Phase change materials (PCMs) are promising in many fields related to energy utilization and thermal management. However, the low thermal conductivity and poor shape stability of PCMs restrict their direct thermal energy conversion and storage. The desired properties for PCMs are not only high thermal conductivity and excellent shape stability, but also high latent heat retention. In this study, the boron nitride nanosheets (BNNSs) were bridged by small amounts of GO nanosheets and successfully self-assembled into BNNS/rGO (BG) aerogels by hydrothermal and freeze-drying processes.

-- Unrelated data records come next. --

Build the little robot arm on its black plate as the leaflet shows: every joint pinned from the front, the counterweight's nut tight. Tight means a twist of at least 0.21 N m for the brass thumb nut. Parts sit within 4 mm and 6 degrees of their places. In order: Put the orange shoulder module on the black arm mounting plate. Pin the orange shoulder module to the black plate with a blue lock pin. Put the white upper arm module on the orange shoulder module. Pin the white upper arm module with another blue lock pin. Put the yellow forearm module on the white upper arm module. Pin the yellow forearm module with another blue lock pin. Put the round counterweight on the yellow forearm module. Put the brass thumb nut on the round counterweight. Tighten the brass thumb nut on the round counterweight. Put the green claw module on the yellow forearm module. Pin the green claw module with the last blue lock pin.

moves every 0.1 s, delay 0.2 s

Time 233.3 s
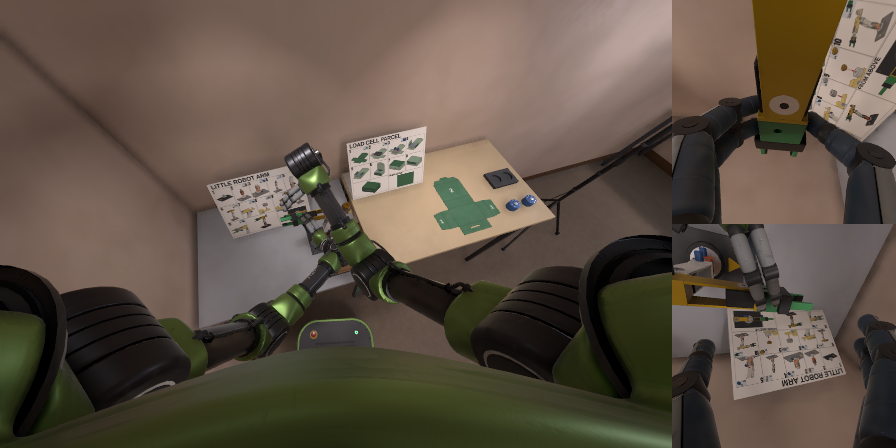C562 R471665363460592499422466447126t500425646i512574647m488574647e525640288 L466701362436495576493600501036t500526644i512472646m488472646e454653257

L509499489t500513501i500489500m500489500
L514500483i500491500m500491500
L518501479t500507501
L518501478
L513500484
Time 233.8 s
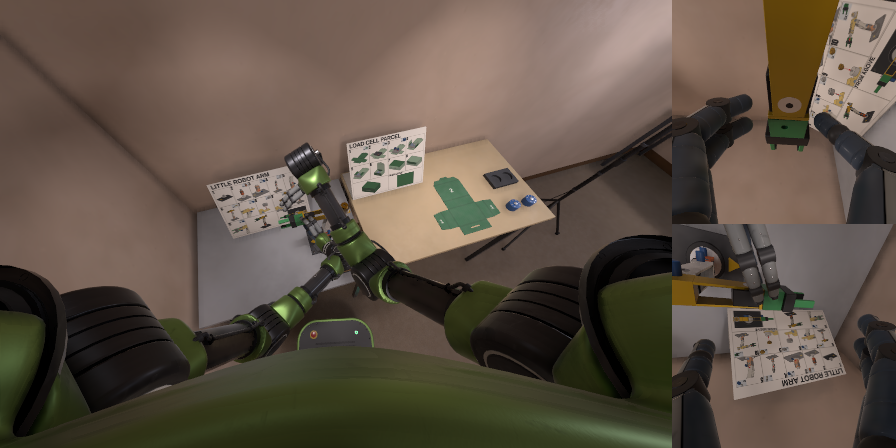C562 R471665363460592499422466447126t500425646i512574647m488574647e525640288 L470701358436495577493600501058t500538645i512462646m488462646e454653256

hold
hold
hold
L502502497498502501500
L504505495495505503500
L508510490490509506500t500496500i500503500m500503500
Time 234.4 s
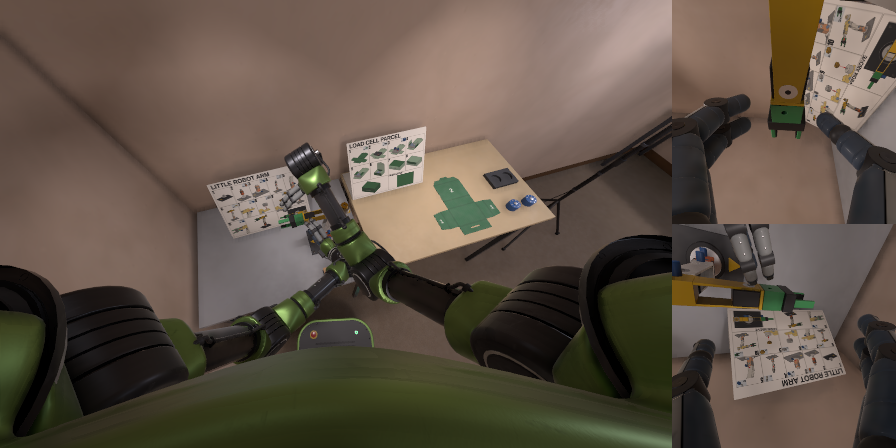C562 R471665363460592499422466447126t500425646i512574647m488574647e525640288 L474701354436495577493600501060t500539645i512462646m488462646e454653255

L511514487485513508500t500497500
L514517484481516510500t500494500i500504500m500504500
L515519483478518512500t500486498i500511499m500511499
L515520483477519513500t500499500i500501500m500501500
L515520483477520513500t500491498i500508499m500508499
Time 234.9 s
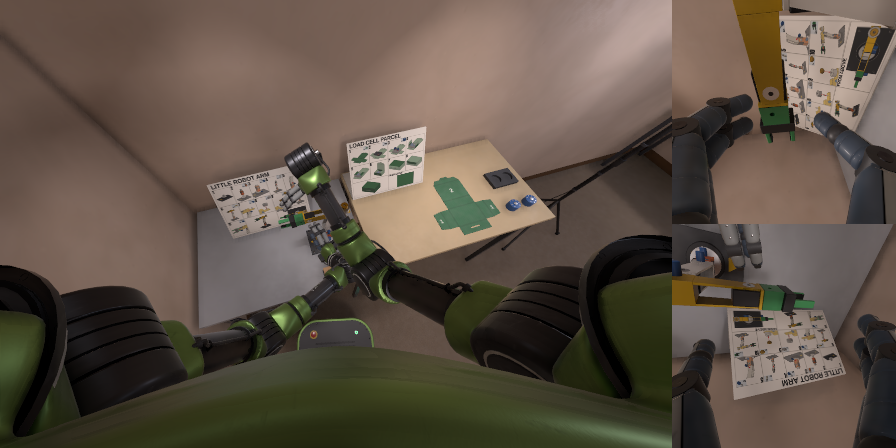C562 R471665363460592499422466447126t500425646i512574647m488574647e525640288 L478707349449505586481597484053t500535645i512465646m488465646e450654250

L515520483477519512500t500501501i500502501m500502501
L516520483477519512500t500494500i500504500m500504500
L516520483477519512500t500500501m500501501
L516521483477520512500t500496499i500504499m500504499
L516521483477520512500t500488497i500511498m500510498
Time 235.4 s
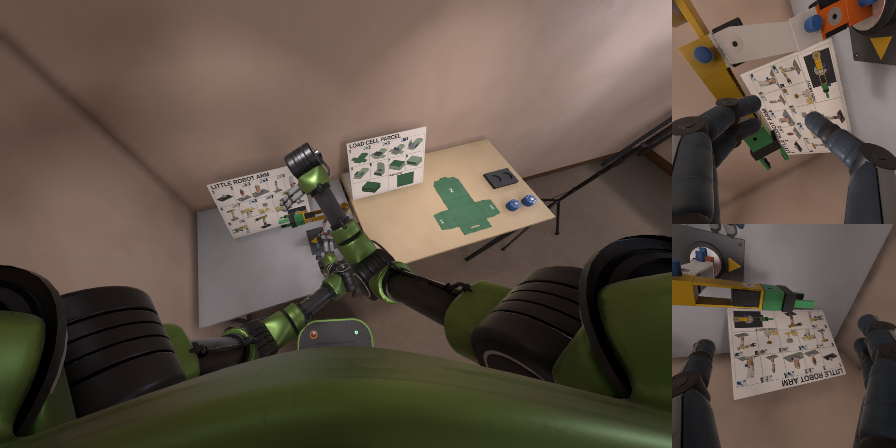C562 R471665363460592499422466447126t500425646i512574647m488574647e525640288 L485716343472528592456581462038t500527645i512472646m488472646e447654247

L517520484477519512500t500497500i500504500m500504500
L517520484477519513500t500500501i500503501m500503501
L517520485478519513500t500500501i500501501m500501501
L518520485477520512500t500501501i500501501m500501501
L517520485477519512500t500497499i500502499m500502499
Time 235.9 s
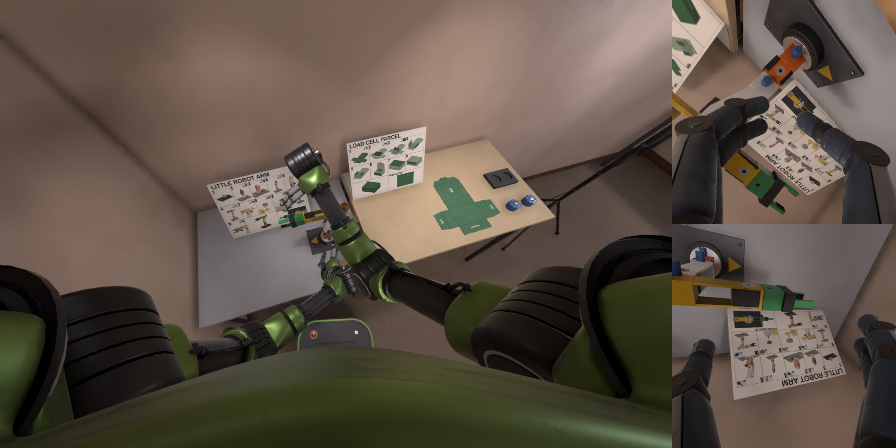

The BG aerogels with interlaced macro-/micro-pores have been proven to be ideally suited as support frameworks for encapsulating polyethylene glycol (PEG). The obtained composite PCMs exhibit high thermal conductivity (up to 1.12 W m-1 K-1), excellent shape stability (maintain at 90 °C for 10 min), and high latent heat (187.2 J g-1) with a retention of 97.3% of the pure PEG, presenting great potential applications in energy storage systems and thermal management of electronic devices.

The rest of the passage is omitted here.